So, you’ve figured out your niche market and have a website, and now you’ve arguably reached the toughest part - how do I get traffic to my site? Paying for traffic via banners and PPC does not always make sense and may not be feasible for your business. Or maybe you just want to supplement your current traffic sources. After all, SEO traffic is typically the best you can get - targeted, high-converting, and best of all, free (nothing is actually free, but we often have more time than resources).
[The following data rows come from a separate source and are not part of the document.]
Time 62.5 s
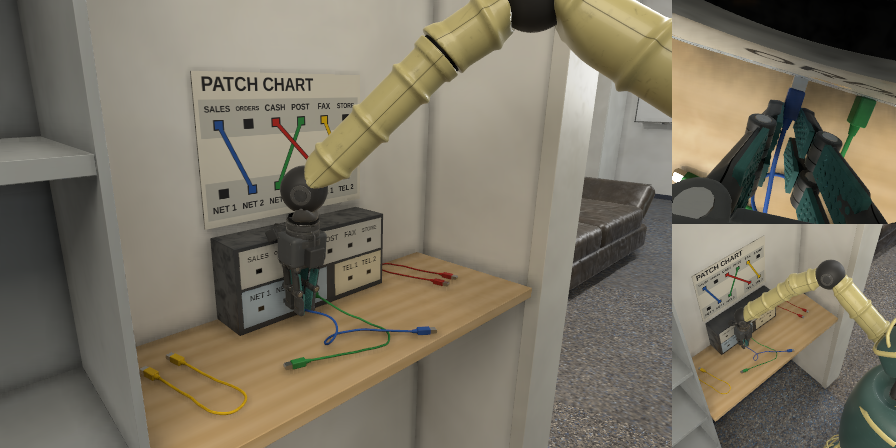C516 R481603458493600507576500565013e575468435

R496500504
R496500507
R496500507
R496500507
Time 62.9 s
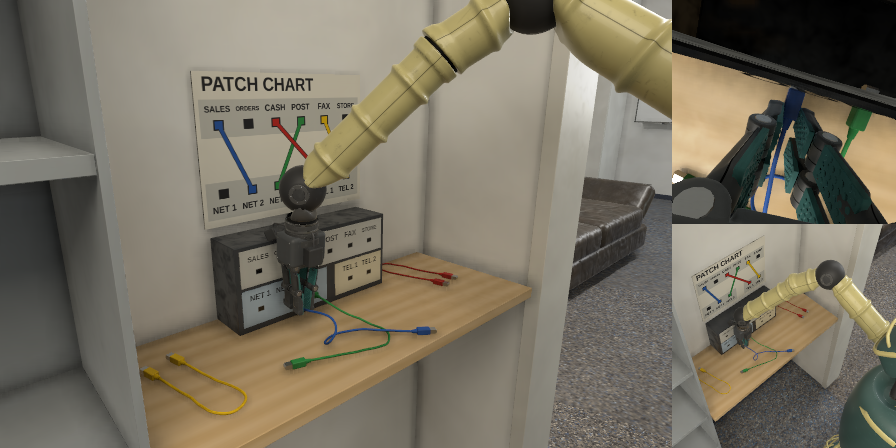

A general rule to follow is to make things descriptive and useful to your visitors. And just be natural! Over-optimizing wastes time and energy and can often hurt more than help.

Doing a little search engine optimization is usually a no-brainer, as you can often do 80% of the work with little time and effort.



What is Niche Marketing with Example



10 Quick SEO Tips To Get You Started And Improve Your Rankings.



1. Determine The Keyword Phrases For Each Page On Your Site 

Don’t just guess what users will be searching for - use free SEO tools such as Wordtracker’s Keyword Tool to help make the final descision.
You can spend all of your time optimizing for “green foosball tables”, but if only 10 people search that in a month, it’s obviously a complete waste of time. Before deciding on a keyword phrase, check how competitive it is. Search for your phrase and take note of the top 10 results in Google. Could you see your site ahead of some of the current results? Do you think you can offer something more relevant? The last thing you want to do is to start an endless uphill battle with little chance of success.





2. Optimize All Of Your Page Titles

Your title has the most ranking weight for keywords, so you should at least make sure every page has a title containing the keyword phrase(s) that it’s targeting. Make sure your title is 70 characters or less (here’s a great tool for optimizing site titles and descriptions). Unless your brand name is extremely important and will be searched for by users, put your keywords first and your brand name last (e.g. Regulation Foosball Tables | Foosball City).





3. Make Use Of Heading Tags (<h1>, <h2>, etc)

Make sure each page has an <h1> tag containing the main keyword phrase for the page. You can line up your h1 tag with your page title if you want, although I would consider changing it a bit to be a little more natural (e.g. “Regulation Foosball Tables for Sale”).
Use <h2> tags for secondary keyword phrases, if any.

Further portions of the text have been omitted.